8. Update Documentation#
Update resources_servers/my_weather_tool/README.md with licensing and usage information:
# My Weather Tool Resource Server
A simple weather information resource server demonstrating tool calling.
## Description
This resource server provides a `get_weather` tool that returns weather information for cities.
## Data
- Example data: Five synthetic weather queries
## Licensing Information
**Code**: Apache 2.0
**Data**: Apache 2.0 (synthetic examples)
## Dependencies
- nemo_gym: Apache 2.0
Important
We’d love to see your contributions! Please make sure your PR includes accurate licensing information.
Summary#
You’ve learned how to:
Initialize a resource server with
ng_init_resources_serverPrepare task data in JSONL format
Implement tool endpoints and verification logic
Configure the required
domainfield and wire components togetherWrite and run tests
Run servers, validate with a client, and collect rollouts
Update documentation with licensing information
Advanced: Verification Patterns#
Multi-step verification with output parsing
For tasks requiring multiple tool calls, define a custom verify request model to carry ground-truth data, then parse the final output to compute accuracy:
from nemo_gym.base_resources_server import BaseVerifyRequest, BaseVerifyResponse
class MultiStepVerifyRequest(BaseVerifyRequest):
"""Custom request model that carries ground-truth data for verification."""
expected_values: list[int]
async def verify(self, body: MultiStepVerifyRequest) -> BaseVerifyResponse:
"""Extract and validate multi-step results."""
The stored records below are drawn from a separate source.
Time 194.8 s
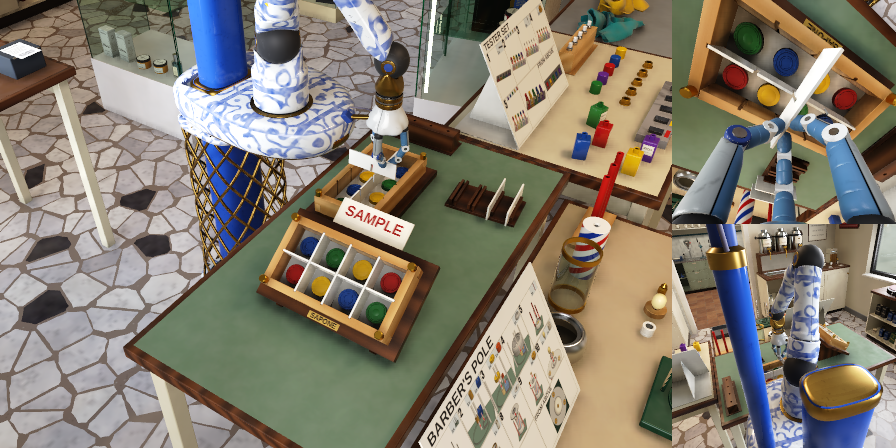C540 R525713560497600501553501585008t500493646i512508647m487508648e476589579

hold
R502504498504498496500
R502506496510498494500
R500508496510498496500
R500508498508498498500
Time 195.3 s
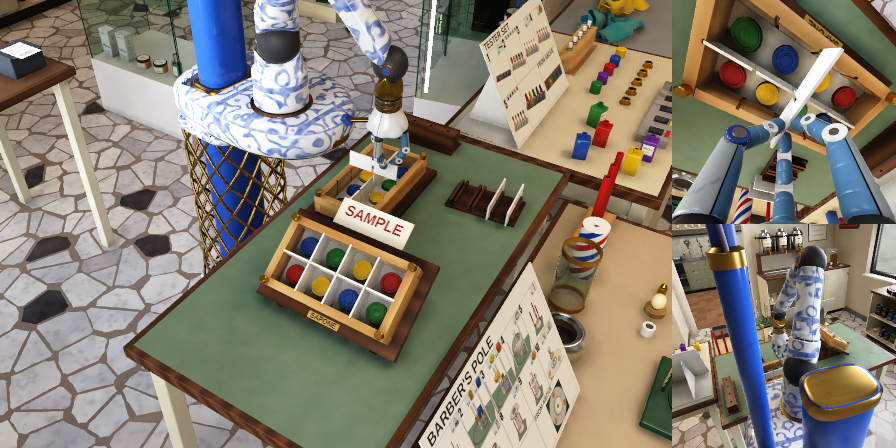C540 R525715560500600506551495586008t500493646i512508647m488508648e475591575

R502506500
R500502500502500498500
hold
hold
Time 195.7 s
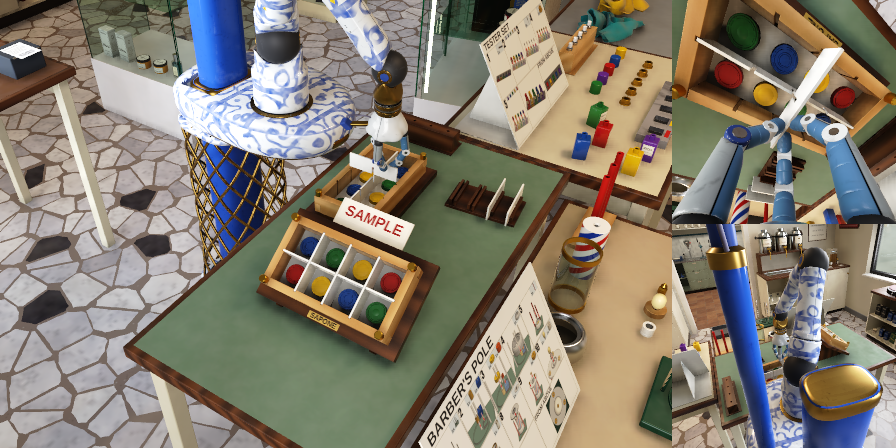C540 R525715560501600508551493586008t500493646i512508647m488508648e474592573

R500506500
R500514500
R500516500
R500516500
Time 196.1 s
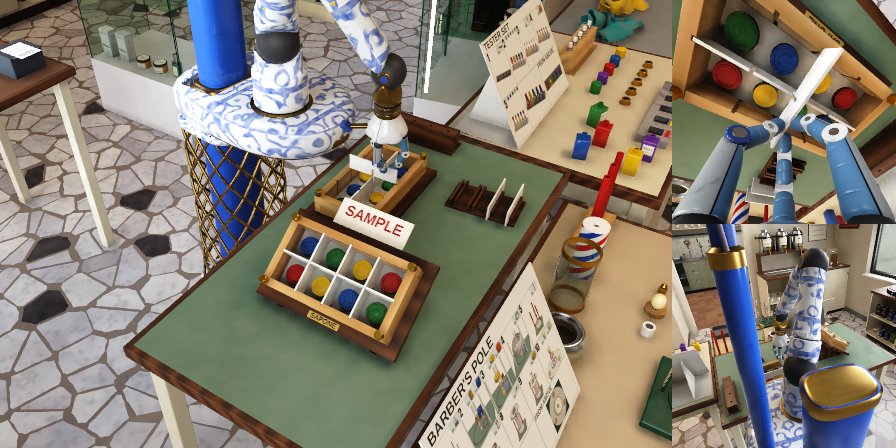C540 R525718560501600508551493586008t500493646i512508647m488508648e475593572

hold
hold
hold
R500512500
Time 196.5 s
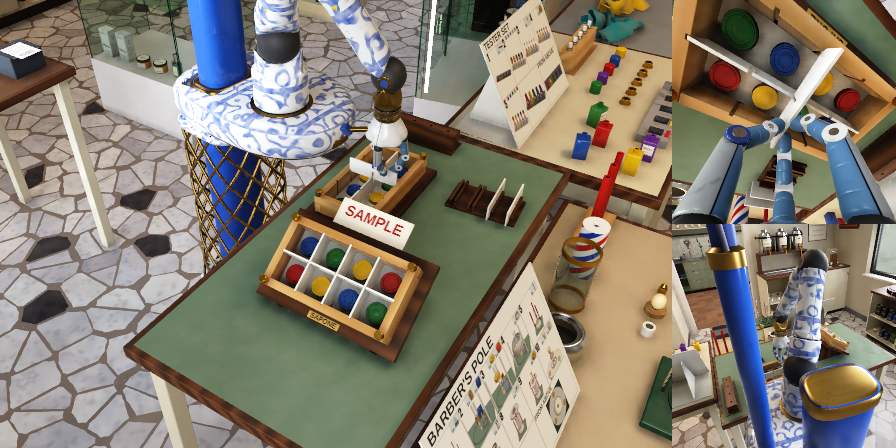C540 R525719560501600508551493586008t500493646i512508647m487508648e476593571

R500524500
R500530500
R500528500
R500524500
expected = body.expected_values # Available because we declared it above
# Parse the final tool call output
actual = []
for output in reversed(body.response.output):
if output.type == "function_call" and output.name == "submit_answer":
import json
actual = json.loads(output.arguments).get("values", [])
break
# Compute accuracy metrics
accuracy = expected == actual
set_overlap = len(set(actual) & set(expected)) / len(expected) if expected else 0
return BaseVerifyResponse(
**body.model_dump(),
reward=float(accuracy),
)
See resources_servers/example_multi_step/app.py for a complete example.
Important
The custom request model (MultiStepVerifyRequest) is required for extra fields like expected_values to survive Pydantic parsing. Using BaseVerifyRequest directly would silently drop any fields not defined on the base class.
LLM-as-judge verification
For tasks with multiple valid answers, use an LLM to judge correctness.
See resources_servers/math_with_judge/app.py for implementation details.
Unit test verification (code generation)
For code generation tasks, run unit tests against model output.
See resources_servers/code_gen/app.py for implementation details.
Troubleshooting#
Domain validation error#
If you encounter the error "A domain is required for resource servers", ensure the domain field is set in your config YAML file.
Import errors#
Ensure you are running commands from the repository root directory and have installed dependencies:
uv sync
Server does not start#
Check that:
Port is not already in use
Configuration file syntax is valid YAML
All imports in
app.pyare correct
Tests fail#
Ensure:
You are in the correct Python environment
All dependencies are installed
Test file imports match your actual file structure
Debugging server behavior#
Check server status and logs:
# View running servers
ng_status
# For detailed logs, run the server directly:
cd resources_servers/my_weather_tool
source .venv/bin/activate
python app.py
Server logs appear in the terminal where ng_run was executed.